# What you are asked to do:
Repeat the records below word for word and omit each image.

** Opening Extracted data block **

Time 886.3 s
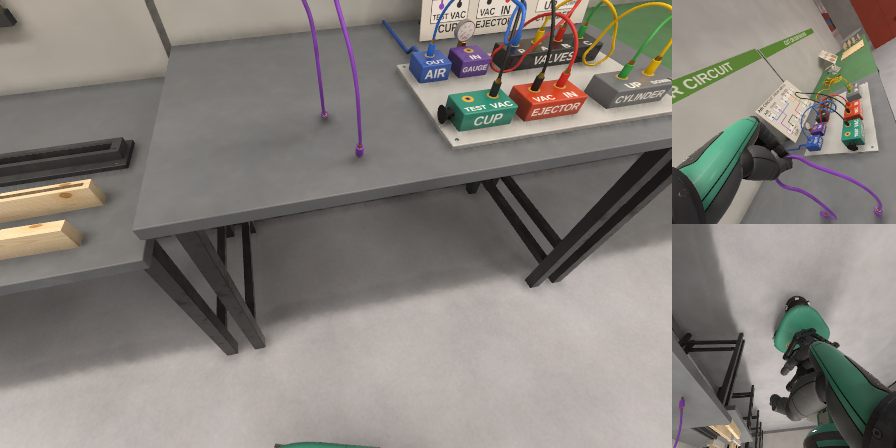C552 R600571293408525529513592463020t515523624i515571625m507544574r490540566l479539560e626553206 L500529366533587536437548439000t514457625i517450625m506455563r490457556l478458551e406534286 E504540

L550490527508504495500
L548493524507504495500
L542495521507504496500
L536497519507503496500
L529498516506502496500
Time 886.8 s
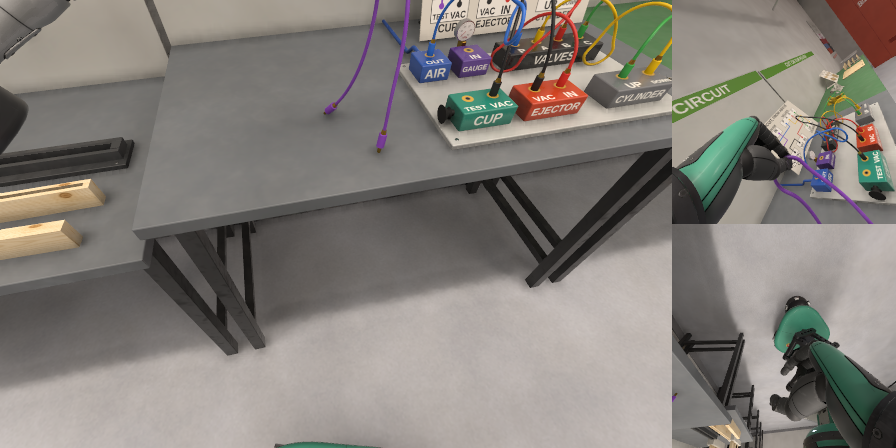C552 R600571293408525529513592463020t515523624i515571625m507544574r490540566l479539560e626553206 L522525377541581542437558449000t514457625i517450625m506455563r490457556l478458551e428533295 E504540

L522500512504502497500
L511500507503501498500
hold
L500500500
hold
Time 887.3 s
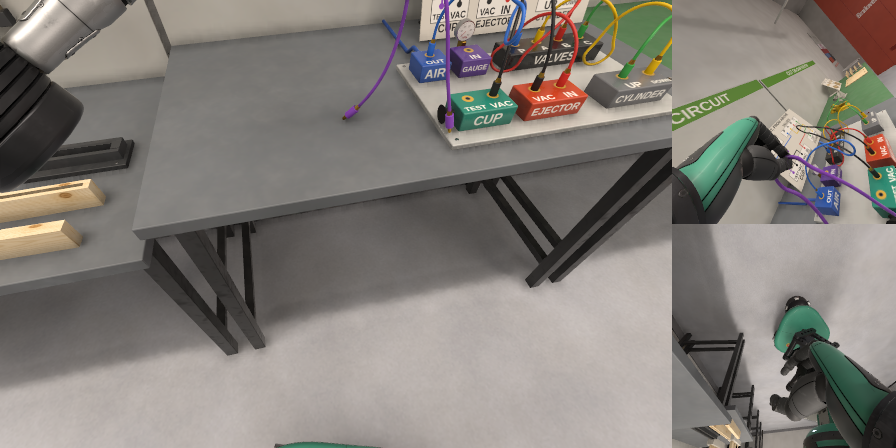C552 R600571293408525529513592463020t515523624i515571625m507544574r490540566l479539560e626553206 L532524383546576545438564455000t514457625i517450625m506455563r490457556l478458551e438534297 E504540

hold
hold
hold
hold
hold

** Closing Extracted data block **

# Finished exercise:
Time 886.3 s
C552 R600571293408525529513592463020t515523624i515571625m507544574r490540566l479539560e626553206 L500529366533587536437548439000t514457625i517450625m506455563r490457556l478458551e406534286 E504540

L550490527508504495500
L548493524507504495500
L542495521507504496500
L536497519507503496500
L529498516506502496500
Time 886.8 s
C552 R600571293408525529513592463020t515523624i515571625m507544574r490540566l479539560e626553206 L522525377541581542437558449000t514457625i517450625m506455563r490457556l478458551e428533295 E504540

L522500512504502497500
L511500507503501498500
hold
L500500500
hold
Time 887.3 s
C552 R600571293408525529513592463020t515523624i515571625m507544574r490540566l479539560e626553206 L532524383546576545438564455000t514457625i517450625m506455563r490457556l478458551e438534297 E504540

hold
hold
hold
hold
hold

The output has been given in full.